Thank you for your comments on the original ID query but also your remarks regarding Nazca Boobies. I noted (and quickly skipped!) the potential confusion with this species and imm Northern Gannet in my first post on this thread - (one confusion Booby species seemed enough) as I did not realise they too were under going shifting patterns of global movement.

However, since you raised the separation difficulties between Masked and Nazca Booby, I thought it merited further discussion (most birders enjoy a good identification challenge). Given your thoughts as to the increasing extra-limital records vis a vis AGW (anthropomorphic global warming), population changes/dispersal of Boobies (and Northern Gannet!), and also given its sympatric nature with Masked Booby, I agree Nazca should be part of any discussion where confusion situations could present themselves. I too considered the potential impact of AGW on future records of Booby species in UK waters when reports of vagrant Brown Boobies started apparently increasing. It would be very interesting to track the route of their journey into UK waters given their propensity for nearer off shore feeding cf to some palagics.

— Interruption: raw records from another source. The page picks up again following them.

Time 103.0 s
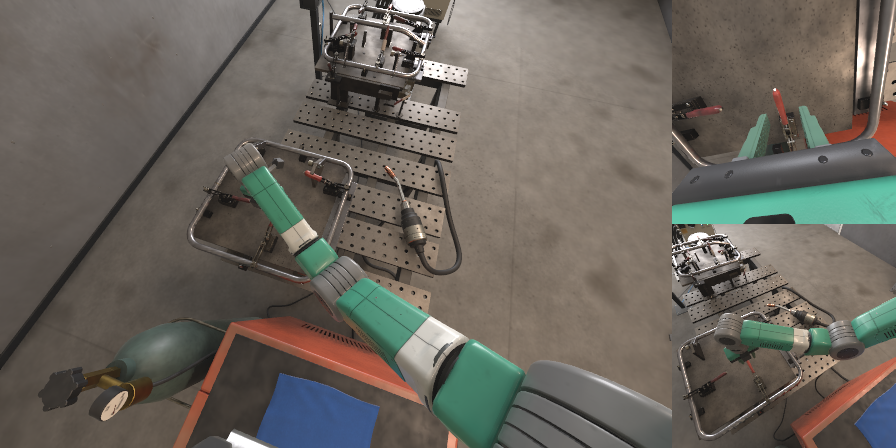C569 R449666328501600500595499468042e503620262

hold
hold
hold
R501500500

After googling hundreds of online images of immature Masked and Nazca Boobies looking at ways to separate them, I began to see bill colour as a possible criteria along with the central retrices you mentioned earlier. I then googled ‘bill’ colour as identification criteria for these two species and came across an excellent paper (which you may have already read) which contains some good photographic illustrations also

https://www.birdpop.org/docs/pubs/Pyle_2020_Molt_Age_and_ID_of_MABO_and_NABO.pdf


From the second plumage cycle (prebasic) (at around 17-22 months) of these immatures, it seems the bill colour of Nazca and Masked becomes a fairly reliable separation character - only ‘fairly’ as there is as always with these things a small degree of overlap and intra-specific variation. There are reported, from the studies carried out, of colour combinations that are expressed as a prediction of adult bill colour in each species. A weakness of the scientific data however lies in the studies focussed on one geographical population. It could be that other populations have no phenotypical differences and/or environmental factors/diet determine bill colour variation rather than genotypical differences between Masked and Nazca species.

Also, the criteria of central retrix colour that you referrred to earlier is also discussed which would certainly be helpful in the field if that were to gain established and proven reliability. I’ve not been able to find any reliable images for separating the underwing pattern of these immature birds and the bill colour again, as a distant sea view criteria, will remain largely inadequate.

Nazca

https://www.oiseaux.net/photos/francoise.folliard/nazca.booby.5.html

www.slrobertson.com/galleries/south...ls/galapagos-birds/juvenile-nazca-booby-6.htm

more thoughts on bill colour

http://www.sandiegobirding.com/?p=5340

Masked Booby

https://ebird.org/media/catalog?taxonCode=masboo&regionCode=&mediaType=p

I’ve not checked all the above links (especially ebirds) for accuracy so if anyone sees any that have been wrongly identified ...?
 

njlarsen

Gallery Moderator
Opus Editor
Supporter
Barbados
Now you mention bill color of boobies: Brown B differs in bill color in Australia vs Caribbean. It would not be unreasonable to expect other species to differ as well. The small range of Nazca as currently understood (if I understand correctly) helps.